Machine Status Channel

Pattern: machine:{machineId}:status

Purpose: Periodic machine status broadcasts (every 15 seconds).

Publisher: Machines (via status reporter) Subscribers: API server, monitors

Message Format:

typescript
{
  machine_id: string
  timestamp: number
  workers: {
    worker_id: string
    connector: string
    connector_capabilities: string[]
    status: "idle" | "busy" | "offline"
    current_job_id?: string
    last_seen: number
  }[]
  services: {
    service_id: string
    service_type: string
    host: string
    port: number
    status: "online" | "offline"
    last_health_check: number
  }[]
  cumulative_stats: {
    total_jobs_completed: number
    total_jobs_failed: number
    uptime_ms: number
  }
}

Worker Status Channel

Pattern: worker:status:{workerId}

Purpose: Individual worker status changes.
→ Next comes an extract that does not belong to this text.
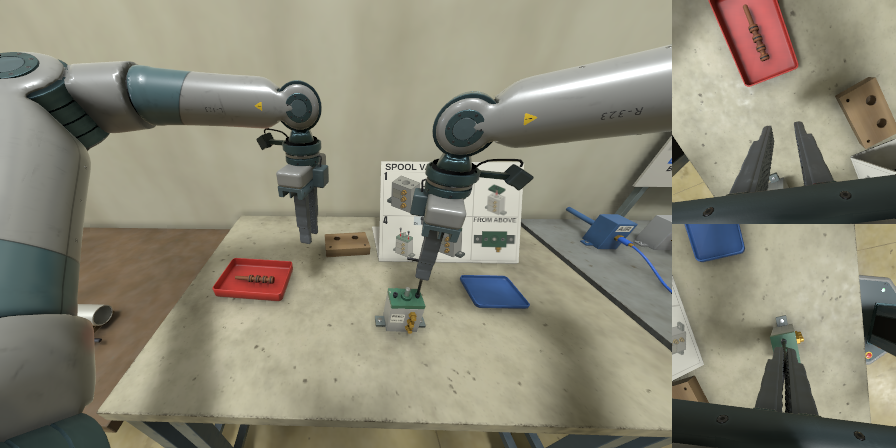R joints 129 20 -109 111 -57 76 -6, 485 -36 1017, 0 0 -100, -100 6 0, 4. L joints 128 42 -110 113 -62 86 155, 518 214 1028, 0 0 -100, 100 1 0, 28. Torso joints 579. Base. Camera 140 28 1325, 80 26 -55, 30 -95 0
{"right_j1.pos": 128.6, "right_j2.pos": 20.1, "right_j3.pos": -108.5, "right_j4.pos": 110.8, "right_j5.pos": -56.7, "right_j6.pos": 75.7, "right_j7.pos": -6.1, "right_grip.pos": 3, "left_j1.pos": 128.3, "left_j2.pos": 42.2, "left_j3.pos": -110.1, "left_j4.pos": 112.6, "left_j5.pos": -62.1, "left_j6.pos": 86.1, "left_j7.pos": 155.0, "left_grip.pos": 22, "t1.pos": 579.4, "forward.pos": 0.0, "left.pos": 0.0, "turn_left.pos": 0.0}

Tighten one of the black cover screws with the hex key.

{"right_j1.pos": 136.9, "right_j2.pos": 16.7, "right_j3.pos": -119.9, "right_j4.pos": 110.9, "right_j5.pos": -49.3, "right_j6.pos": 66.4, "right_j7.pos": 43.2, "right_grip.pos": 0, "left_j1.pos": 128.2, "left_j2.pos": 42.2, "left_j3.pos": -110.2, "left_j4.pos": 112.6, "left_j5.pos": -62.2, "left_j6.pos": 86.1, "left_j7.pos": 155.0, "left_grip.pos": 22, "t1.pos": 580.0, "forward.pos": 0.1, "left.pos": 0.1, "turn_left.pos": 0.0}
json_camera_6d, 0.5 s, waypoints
Publisher: Workers Subscribers: API server, monitors

Message Format:

typescript
{
  worker_id: string
  machine_id: string
  status: "idle" | "busy" | "offline"
  current_job_id?: string
  timestamp: number
}

Service Connection Channel

Pattern: service:connection:{serviceId}

Purpose: Service (ComfyUI/Ollama) health status updates.

Message Format:

typescript
{
  service_id: string
  service_type: "comfyui" | "ollama"
  host: string
  port: number
  status: "online" | "offline"
  last_health_check: number
  machine_id: string
}

Webhook Notification System

Implementation: /packages/core/src/services/webhook-notification-service.ts

Webhook Configuration

Storage: Redis (WebhookRedisStorage)

Endpoint Structure:

typescript
{
  id: string
  url: string
  secret?: string  // HMAC signature
  events: WebhookEventType[]
  filters?: {
    job_types?: string[]
    job_priorities?: number[]
    machine_ids?: string[]
    worker_ids?: string[]
  }
  headers?: Record<string, string>
  retry_config?: {
    max_attempts: number  // default: 3
    initial_delay_ms: number  // default: 1000
    backoff_multiplier: number  // default: 2
    max_delay_ms: number  // default: 30000
  }
  active: boolean
  disconnected?: boolean  // Auto-disconnect after 10 failures
  static?: boolean  // Never auto-disconnect
  consecutive_failures?: number
  last_failure_at?: number
  last_success_at?: number
}

Webhook Event Types

Job Events:

  • job_submitted - Job submitted to queue
  • update_job_progress - Progress updates (throttled 1/sec)
  • complete_job - Job completed successfully
  • job_failed - Job failed permanently
  • cancel_job - Job cancelled

Workflow Events (Generated):

  • workflow_submitted - First job in workflow submitted
  • workflow_completed - All workflow steps completed
  • workflow_failed - Workflow failed (partial/complete)

System Events:

  • worker_status - Worker status changes
  • machine_status - Machine status updates

Webhook Payload Format

typescript
{
  event_type: string
  event_id: string  // Unique event identifier
  timestamp: number
  webhook_id: string
  data: {
    job_id?: string
    job_type?: string
    job_status?: string
    worker_id?: string
    machine_id?: string
    progress?: number
    result?: any
    error?: string
    // Workflow tracking
    workflow_id?: string
    workflow_priority?: number
    workflow_datetime?: number
    total_steps?: number
    current_step?: number
  }
  metadata?: {
    retry_attempt?: number
    original_timestamp?: number
  }
  parent_trace_context?: {
    trace_id?: string
    span_id?: string
  }
}

Delivery Lifecycle

  1. Event Occurs (job completes, worker connects, etc.)
  2. Webhook Service Receives (via EventBroadcaster)
  3. Filter Check (matches filters?)
  4. Throttle Check (progress events: 1/sec max)
  5. Queue Delivery (add to delivery queue)
  6. HTTP POST (to webhook URL with signature)
  7. Retry Logic (exponential backoff on failure)
  8. Auto-Disconnect (after 10 consecutive failures, unless static: true)
  9. Auto-Reconnect (on next successful delivery)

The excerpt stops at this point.